Strategy Notes — Document Your Assumptions
Add strategy metadata to your experiments: hypotheses, rationale, expected outcomes, and interpretation plans.
The Value of Writing Things Down
Every good experiment starts with assumptions. Strategy Notes let you attach structured documentation to each saved experiment, capturing the why behind your choices — not just the what.
Each saved experiment can include a strategy_metadata field for your notes. This is freeform text, but structuring it consistently will make your research library far more useful over time.
What Good Strategy Notes Include
A well-documented experiment answers four questions:
1. Hypothesis
State what you expect to find before you see the results.
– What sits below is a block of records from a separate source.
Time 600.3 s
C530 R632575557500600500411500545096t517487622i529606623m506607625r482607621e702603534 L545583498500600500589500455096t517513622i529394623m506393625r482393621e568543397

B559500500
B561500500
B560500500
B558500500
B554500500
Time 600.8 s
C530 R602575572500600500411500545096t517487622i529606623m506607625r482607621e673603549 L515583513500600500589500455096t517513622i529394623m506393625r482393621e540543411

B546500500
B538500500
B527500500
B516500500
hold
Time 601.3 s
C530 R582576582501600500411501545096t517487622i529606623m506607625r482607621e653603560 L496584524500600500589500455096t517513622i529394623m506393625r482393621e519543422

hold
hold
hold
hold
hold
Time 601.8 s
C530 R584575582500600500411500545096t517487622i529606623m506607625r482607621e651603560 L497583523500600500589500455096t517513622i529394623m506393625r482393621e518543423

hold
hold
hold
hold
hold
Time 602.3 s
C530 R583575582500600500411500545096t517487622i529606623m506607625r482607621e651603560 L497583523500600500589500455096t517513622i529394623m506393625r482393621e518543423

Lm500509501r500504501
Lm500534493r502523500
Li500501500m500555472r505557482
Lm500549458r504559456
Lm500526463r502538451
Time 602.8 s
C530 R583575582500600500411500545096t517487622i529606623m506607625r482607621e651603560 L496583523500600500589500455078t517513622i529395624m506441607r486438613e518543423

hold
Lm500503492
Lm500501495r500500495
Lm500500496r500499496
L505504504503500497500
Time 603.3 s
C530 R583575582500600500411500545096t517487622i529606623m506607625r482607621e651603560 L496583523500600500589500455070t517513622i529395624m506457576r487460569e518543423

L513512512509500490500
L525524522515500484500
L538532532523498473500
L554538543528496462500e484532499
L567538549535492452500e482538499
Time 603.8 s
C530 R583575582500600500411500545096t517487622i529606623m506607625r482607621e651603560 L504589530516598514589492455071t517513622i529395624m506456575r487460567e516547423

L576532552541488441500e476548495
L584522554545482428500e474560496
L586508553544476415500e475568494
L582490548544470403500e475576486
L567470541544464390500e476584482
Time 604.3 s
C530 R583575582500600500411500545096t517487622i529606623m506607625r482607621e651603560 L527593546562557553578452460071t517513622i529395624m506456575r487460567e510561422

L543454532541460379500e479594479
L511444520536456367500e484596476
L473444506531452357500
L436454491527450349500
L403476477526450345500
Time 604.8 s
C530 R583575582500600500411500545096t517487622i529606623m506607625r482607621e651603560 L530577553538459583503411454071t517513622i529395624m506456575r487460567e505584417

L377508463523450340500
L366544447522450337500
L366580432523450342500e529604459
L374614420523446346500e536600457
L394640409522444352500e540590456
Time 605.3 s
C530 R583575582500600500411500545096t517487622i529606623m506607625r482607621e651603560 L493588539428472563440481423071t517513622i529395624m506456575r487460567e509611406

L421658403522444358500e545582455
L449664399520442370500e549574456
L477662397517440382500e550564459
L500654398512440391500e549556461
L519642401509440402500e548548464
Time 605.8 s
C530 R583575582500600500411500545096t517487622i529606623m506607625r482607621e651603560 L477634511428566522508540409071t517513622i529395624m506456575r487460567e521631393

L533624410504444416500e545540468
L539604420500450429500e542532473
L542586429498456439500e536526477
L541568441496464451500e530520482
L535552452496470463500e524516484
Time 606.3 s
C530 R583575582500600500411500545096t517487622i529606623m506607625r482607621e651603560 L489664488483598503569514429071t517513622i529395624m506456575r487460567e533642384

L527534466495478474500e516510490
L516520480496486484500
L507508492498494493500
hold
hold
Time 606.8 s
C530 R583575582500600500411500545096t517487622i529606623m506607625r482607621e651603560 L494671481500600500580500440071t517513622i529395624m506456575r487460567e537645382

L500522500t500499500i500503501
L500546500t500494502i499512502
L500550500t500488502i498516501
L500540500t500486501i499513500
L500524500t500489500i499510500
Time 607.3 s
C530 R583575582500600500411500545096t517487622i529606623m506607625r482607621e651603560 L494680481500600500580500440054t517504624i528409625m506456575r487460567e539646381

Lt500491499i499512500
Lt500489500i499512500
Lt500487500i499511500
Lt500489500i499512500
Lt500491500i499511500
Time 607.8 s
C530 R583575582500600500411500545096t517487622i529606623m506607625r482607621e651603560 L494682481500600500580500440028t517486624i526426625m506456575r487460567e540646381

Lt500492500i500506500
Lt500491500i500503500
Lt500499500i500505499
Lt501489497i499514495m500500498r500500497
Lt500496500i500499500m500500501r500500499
This prevents post-hoc rationalization — the tendency to explain away unexpected results rather than learning from them.
Example: "I expect BTC sentiment to lead price by 6–12 hours based on the retail trading dynamics where social media buzz precedes order flow."
2. Parameter Rationale
Document why you chose each non-default setting. Future-you (or a collaborator) will want to know the reasoning.
Example: "Using minQuality 0.8 to exclude promotional content that adds noise. Extended lag range (±72h) because I believe BTC responds slower to institutional news than retail news."
3. Expected Outcome
Define what a "successful" result looks like in advance. This creates an objective benchmark for evaluating findings.
Example: "Looking for r > 0.3 at positive lags to confirm sentiment-price lead. If r < 0.15 at all lags, will conclude that this particular quality threshold is too aggressive and is filtering out signal along with noise."
4. Interpretation Plan
Decide ahead of time what you will do with different outcomes. This prevents paralysis when results are ambiguous.
Example: "If r < 0.1, will try extending lag range to ±72h for slower effects. If r > 0.3 but reliableBest = false, will extend time range to 180 days for more statistical power."
What Documentation Prevents
Without strategy notes, three problems emerge over time:
- Duplicate experiments: You run the same analysis twice because you forgot you already tested it. Wasted time.
- Forgotten rationale: You find a saved experiment with unusual parameters but cannot remember why you chose them. The result becomes uninterpretable.
- Lost insights: You notice something interesting during analysis but do not record it. Weeks later, you vaguely remember a finding but cannot reproduce the conditions.
Treat Experiments Like a Trading Journal
Professional traders keep journals documenting every trade: the thesis, the entry, the exit, and the review. SentiLab strategy notes serve the same purpose for research trades.
The discipline of writing your assumptions before seeing results fundamentally changes how you analyze data:
- You become more honest about what you actually predicted vs. what happened
- You build a record of what works and what does not
- You can review past notes to refine your analytical approach over time
- You avoid the trap of "data mining" — running dozens of configurations until one looks good by chance
Quick Template for Strategy Notes
Copy and adapt this template for each experiment:
HYPOTHESIS: [What I expect to find and why]
PARAMETERS: [Why I chose these specific settings]
EXPECTED: [What a successful result looks like]
IF INCONCLUSIVE: [What I will try next]
NOTES: [Any observations during analysis]
Why This Matters
Data without context is just numbers. Strategy notes transform raw findings into documented research that compounds in value over time. When you publish experiments to the Strategy Marketplace, your notes help other researchers understand and build on your work.